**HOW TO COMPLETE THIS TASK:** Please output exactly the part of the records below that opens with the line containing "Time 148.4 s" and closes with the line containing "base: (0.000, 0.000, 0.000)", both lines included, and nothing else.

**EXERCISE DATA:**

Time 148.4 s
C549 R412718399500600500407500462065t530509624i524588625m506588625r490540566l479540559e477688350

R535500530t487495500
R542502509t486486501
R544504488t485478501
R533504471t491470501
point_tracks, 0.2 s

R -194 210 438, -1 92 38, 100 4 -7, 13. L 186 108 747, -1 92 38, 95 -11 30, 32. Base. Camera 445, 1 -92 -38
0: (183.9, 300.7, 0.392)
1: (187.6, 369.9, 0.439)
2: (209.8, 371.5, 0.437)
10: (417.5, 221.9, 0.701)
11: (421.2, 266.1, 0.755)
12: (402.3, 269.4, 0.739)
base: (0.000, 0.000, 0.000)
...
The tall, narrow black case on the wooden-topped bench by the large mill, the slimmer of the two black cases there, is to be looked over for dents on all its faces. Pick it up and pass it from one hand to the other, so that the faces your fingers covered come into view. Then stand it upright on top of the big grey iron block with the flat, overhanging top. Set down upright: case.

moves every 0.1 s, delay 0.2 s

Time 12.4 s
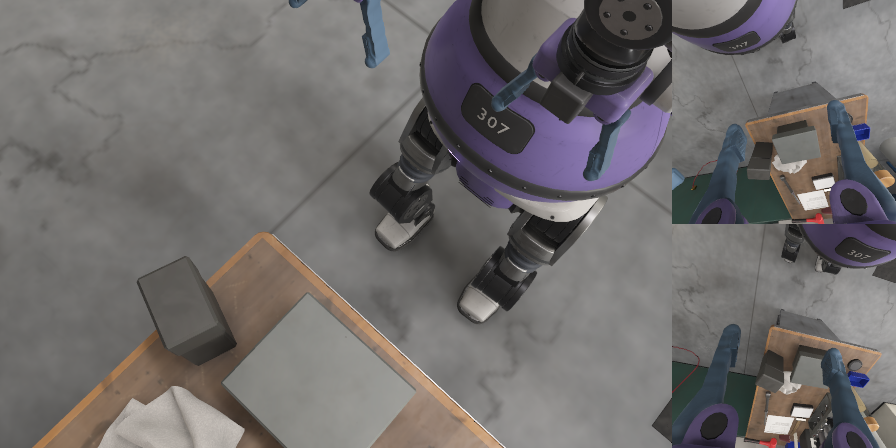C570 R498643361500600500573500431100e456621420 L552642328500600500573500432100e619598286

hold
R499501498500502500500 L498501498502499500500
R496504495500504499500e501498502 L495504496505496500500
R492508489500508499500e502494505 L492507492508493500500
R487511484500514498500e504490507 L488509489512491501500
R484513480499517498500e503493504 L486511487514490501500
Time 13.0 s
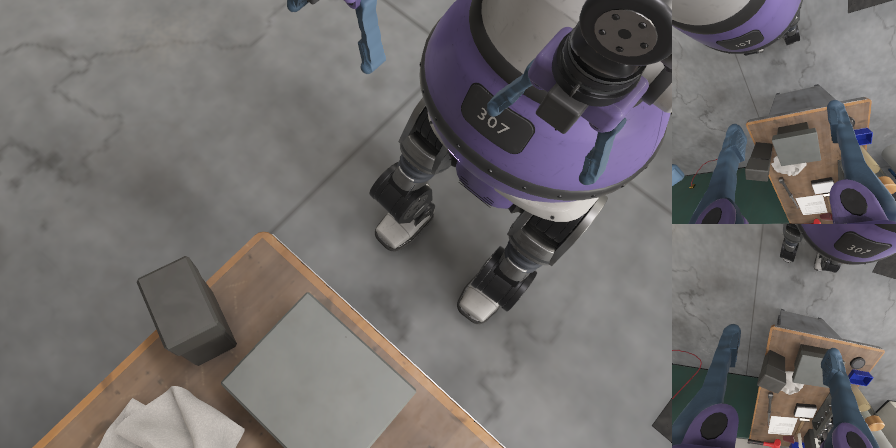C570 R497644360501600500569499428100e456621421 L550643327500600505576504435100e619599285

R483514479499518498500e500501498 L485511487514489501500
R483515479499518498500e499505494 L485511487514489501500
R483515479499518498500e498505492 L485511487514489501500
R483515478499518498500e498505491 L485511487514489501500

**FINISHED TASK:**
Time 148.4 s
C549 R412718399500600500407500462065t530509624i524588625m506588625r490540566l479540559e477688350

R535500530t487495500
R542502509t486486501
R544504488t485478501
R533504471t491470501
point_tracks, 0.2 s

R -194 210 438, -1 92 38, 100 4 -7, 13. L 186 108 747, -1 92 38, 95 -11 30, 32. Base. Camera 445, 1 -92 -38
0: (183.9, 300.7, 0.392)
1: (187.6, 369.9, 0.439)
2: (209.8, 371.5, 0.437)
10: (417.5, 221.9, 0.701)
11: (421.2, 266.1, 0.755)
12: (402.3, 269.4, 0.739)
base: (0.000, 0.000, 0.000)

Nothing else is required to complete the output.